[PATCH 1/1] sched/core: Fix migrate_swap() vs. hotplug

Linux-mediatek Archive on lore.kernel.org
 help / color / mirror / Atom feed

From: Kuyo Chang <kuyo.chang@mediatek.com>
To: Ingo Molnar <mingo@redhat.com>,
	Peter Zijlstra <peterz@infradead.org>,
	Juri Lelli <juri.lelli@redhat.com>,
	Vincent Guittot <vincent.guittot@linaro.org>,
	Dietmar Eggemann <dietmar.eggemann@arm.com>,
	Steven Rostedt <rostedt@goodmis.org>,
	Ben Segall <bsegall@google.com>, Mel Gorman <mgorman@suse.de>,
	Valentin Schneider <vschneid@redhat.com>,
	Matthias Brugger <matthias.bgg@gmail.com>,
	AngeloGioacchino Del Regno
	<angelogioacchino.delregno@collabora.com>
Cc: kuyo chang <kuyo.chang@mediatek.com>,
	<linux-kernel@vger.kernel.org>,
	<linux-arm-kernel@lists.infradead.org>,
	<linux-mediatek@lists.infradead.org>
Subject: [PATCH 1/1] sched/core: Fix migrate_swap() vs. hotplug
Date: Mon, 2 Jun 2025 15:22:13 +0800	[thread overview]
Message-ID: <20250602072242.1839605-1-kuyo.chang@mediatek.com> (raw)

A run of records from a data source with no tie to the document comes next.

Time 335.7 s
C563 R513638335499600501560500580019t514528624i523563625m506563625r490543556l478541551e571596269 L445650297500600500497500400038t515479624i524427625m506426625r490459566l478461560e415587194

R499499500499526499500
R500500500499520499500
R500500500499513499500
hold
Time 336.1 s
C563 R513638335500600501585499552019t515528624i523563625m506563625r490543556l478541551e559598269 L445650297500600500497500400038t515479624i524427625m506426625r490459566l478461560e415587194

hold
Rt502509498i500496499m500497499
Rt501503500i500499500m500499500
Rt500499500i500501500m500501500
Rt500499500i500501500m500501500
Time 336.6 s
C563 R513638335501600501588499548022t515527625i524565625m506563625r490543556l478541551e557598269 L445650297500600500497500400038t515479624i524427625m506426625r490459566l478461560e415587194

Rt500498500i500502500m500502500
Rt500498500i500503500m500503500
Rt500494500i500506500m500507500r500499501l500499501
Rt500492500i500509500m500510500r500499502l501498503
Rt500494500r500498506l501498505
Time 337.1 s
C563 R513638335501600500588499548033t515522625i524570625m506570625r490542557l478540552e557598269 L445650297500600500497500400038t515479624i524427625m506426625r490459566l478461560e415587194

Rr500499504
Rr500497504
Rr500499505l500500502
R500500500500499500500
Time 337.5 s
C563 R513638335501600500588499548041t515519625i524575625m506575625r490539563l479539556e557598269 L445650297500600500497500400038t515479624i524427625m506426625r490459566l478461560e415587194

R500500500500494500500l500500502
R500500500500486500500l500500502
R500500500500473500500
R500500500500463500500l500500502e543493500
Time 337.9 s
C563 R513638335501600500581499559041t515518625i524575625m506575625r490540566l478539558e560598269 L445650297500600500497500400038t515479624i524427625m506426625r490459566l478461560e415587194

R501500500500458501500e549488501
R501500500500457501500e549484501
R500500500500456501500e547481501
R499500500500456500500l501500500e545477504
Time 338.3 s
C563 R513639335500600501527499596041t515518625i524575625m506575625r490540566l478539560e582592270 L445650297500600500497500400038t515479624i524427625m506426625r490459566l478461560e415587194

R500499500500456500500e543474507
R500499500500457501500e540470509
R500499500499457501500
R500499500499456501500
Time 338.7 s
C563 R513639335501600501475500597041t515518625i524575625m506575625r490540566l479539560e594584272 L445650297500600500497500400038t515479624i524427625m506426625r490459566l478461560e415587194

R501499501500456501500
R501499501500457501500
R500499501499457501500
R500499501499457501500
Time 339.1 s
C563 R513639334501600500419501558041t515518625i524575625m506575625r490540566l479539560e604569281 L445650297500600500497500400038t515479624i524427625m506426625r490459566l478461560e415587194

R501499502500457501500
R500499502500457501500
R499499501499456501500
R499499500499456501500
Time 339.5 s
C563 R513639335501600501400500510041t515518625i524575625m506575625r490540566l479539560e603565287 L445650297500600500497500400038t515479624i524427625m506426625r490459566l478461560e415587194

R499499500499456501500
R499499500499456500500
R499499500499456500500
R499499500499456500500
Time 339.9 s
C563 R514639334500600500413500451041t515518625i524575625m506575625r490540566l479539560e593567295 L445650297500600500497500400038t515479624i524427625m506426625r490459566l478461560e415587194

From: kuyo chang <kuyo.chang@mediatek.com>

It encounters sporadic failures during CPU hotplug stress test.

[Syndrome]
The kernel log shows list add fail as below.

kmemleak: list_add corruption.
prev->next should be next (ffffff82812c7a00),
but was 0000000000000000. (prev=ffffff82812c3208).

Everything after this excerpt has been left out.